+Let's do one more example to illustrate. We'll do `K`, since we
+wondered above whether it had a fixed point.
+
+Before we begin, we can reason a bit about what the fixed point must
+be like. We're looking for a fixed point for `K`, i.e., `\xy.x`. `K`
+ignores its second argument. That means that no matter what we give
+`K` as its first argument, the result will ignore the next argument
+(that is, `KX` ignores its first argument, no matter what `X` is). So
+if `KX <~~> X`, `X` had also better ignore its first argument. But we
+also have `KX == (\xy.x)X ~~> \y.X`. This means that if `X` ignores
+its first argument, then `\y.X` will ignore its first two arguments.
+So once again, if `KX <~~> X`, `X` also had better ignore at least its
+first two arguments. Repeating this reasoning, we realize that `X`
+must be a function that ignores an infinite series of arguments.
+Our expectation, then, is that our recipe for finding fixed points
+will build us a function that somehow manages to ignore an infinite
+series of arguments.
+
+ h := \xy.x
+ H := \f.h(ff) == \f.(\xy.x)(ff) ~~> \fy.ff
+ H H := (\fy.ff)(\fy.ff) ~~> \y.(\fy.ff)(\fy.ff)
+
+Let's check that it is in fact a fixed point:
+
+ K(H H) == (\xy.x)((\fy.ff)(\fy.ff)
+ ~~> \y.(\fy.ff)(\fy.ff)
+
+Yep, `H H` and `K(H H)` both reduce to the same term.
+
+To see what this fixed point does, let's reduce it a bit more:
+
+ H H == (\fy.ff)(\fy.ff)
+ ~~> \y.(\fy.ff)(\fy.ff)
+ ~~> \yy.(\fy.ff)(\fy.ff)
+ ~~> \yyy.(\fy.ff)(\fy.ff)
+
+Sure enough, this fixed point ignores an endless, infinite series of
+arguments.
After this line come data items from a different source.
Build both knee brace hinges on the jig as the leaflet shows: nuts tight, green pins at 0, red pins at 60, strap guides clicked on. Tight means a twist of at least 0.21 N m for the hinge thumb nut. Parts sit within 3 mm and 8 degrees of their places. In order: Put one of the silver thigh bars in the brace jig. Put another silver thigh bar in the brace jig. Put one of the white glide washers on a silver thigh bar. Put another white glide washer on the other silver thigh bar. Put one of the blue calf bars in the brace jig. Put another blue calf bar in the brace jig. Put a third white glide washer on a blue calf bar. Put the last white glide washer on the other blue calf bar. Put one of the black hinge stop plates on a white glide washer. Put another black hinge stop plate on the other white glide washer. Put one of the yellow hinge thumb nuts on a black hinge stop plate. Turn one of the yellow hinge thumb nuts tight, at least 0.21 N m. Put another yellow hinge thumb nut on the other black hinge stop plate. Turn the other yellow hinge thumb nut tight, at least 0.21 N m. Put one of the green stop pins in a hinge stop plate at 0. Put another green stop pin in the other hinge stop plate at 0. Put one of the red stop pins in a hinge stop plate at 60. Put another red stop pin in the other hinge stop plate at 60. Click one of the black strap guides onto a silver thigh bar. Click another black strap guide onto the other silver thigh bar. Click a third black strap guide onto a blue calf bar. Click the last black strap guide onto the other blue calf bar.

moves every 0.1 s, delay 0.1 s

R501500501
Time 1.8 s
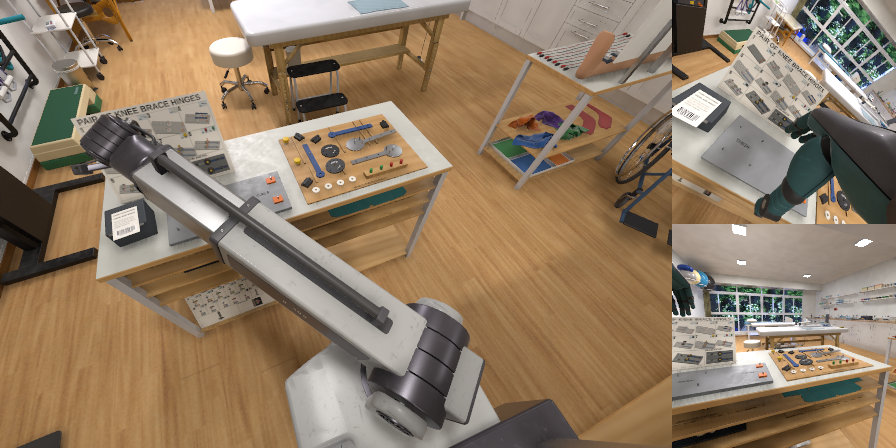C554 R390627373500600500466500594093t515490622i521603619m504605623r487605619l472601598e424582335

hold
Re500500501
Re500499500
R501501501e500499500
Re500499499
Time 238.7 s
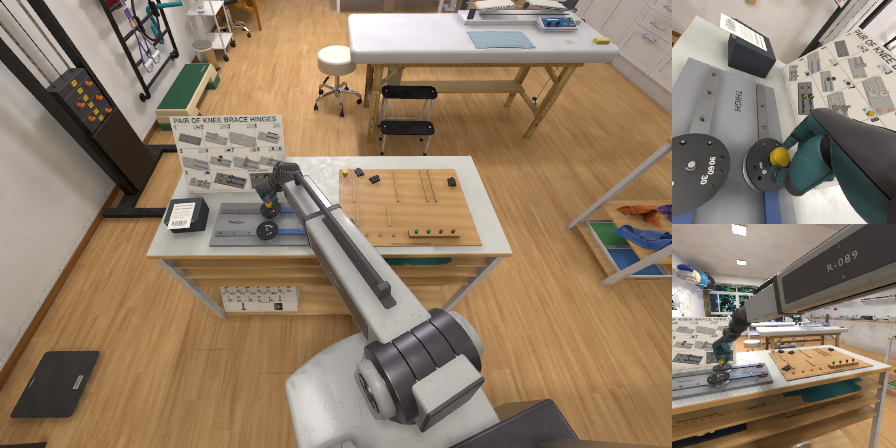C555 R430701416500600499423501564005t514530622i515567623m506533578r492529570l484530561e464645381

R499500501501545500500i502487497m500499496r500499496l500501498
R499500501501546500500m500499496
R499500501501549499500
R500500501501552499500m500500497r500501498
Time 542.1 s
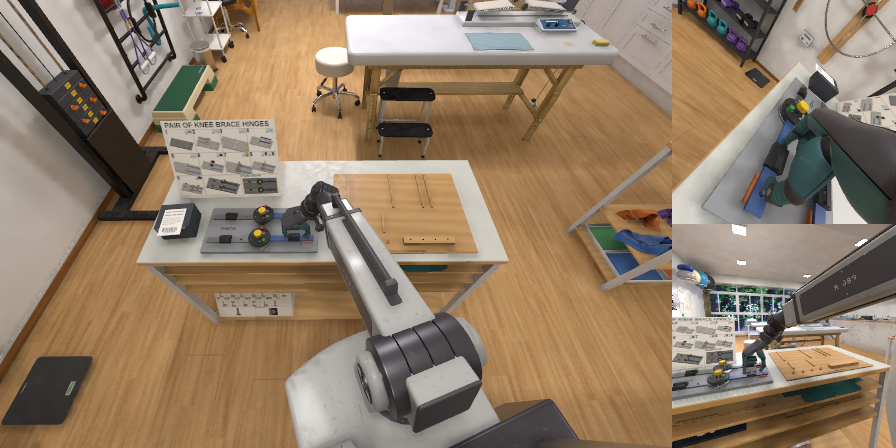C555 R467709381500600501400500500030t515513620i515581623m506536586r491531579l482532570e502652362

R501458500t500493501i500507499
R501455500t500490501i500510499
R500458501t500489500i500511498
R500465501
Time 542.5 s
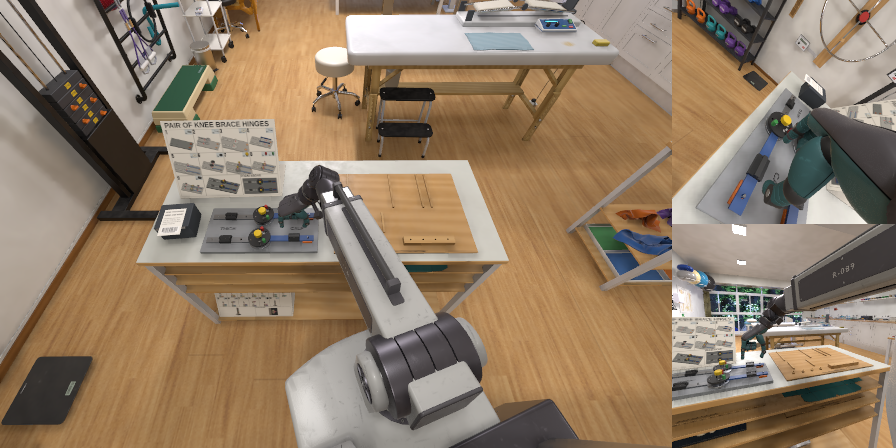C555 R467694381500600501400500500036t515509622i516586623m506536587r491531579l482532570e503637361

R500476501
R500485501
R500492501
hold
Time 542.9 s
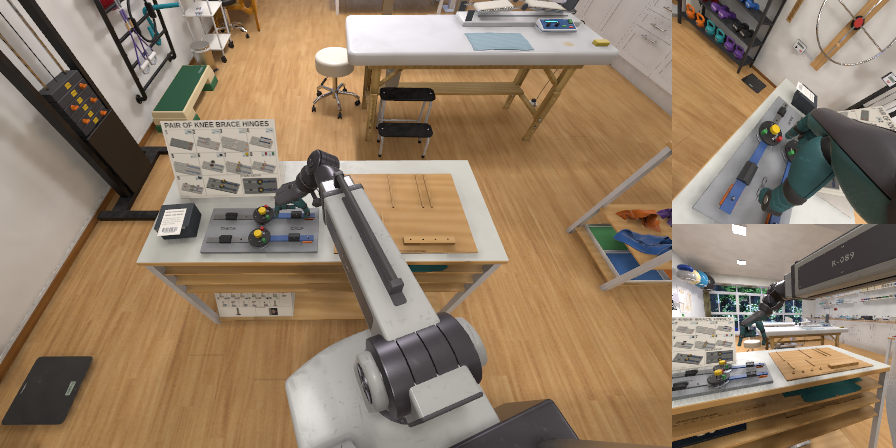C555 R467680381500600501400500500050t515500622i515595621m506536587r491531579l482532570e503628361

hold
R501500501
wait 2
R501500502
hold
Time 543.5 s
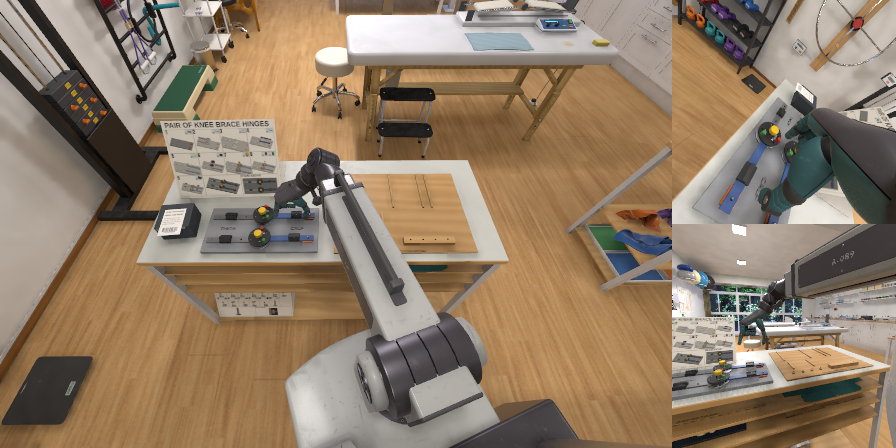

It's a write-only memory, a black hole.
+
+Now that we have one fixed point, we can find others, for instance,
+
+ (\fy.fff)(\fy.fff)
+ ~~> \y.(\fy.fff)(\fy.fff)(\fy.fff)
+ ~~> \yy.(\fy.fff)(\fy.fff)(\fy.fff)(\fy.fff)
+ ~~> \yyy.(\fy.fff)(\fy.fff)(\fy.fff)(\fy.fff)(\fy.fff)
+
+Continuing in this way, you can now find an infinite number of fixed
+points, all of which have the crucial property of ignoring an infinite
+series of arguments.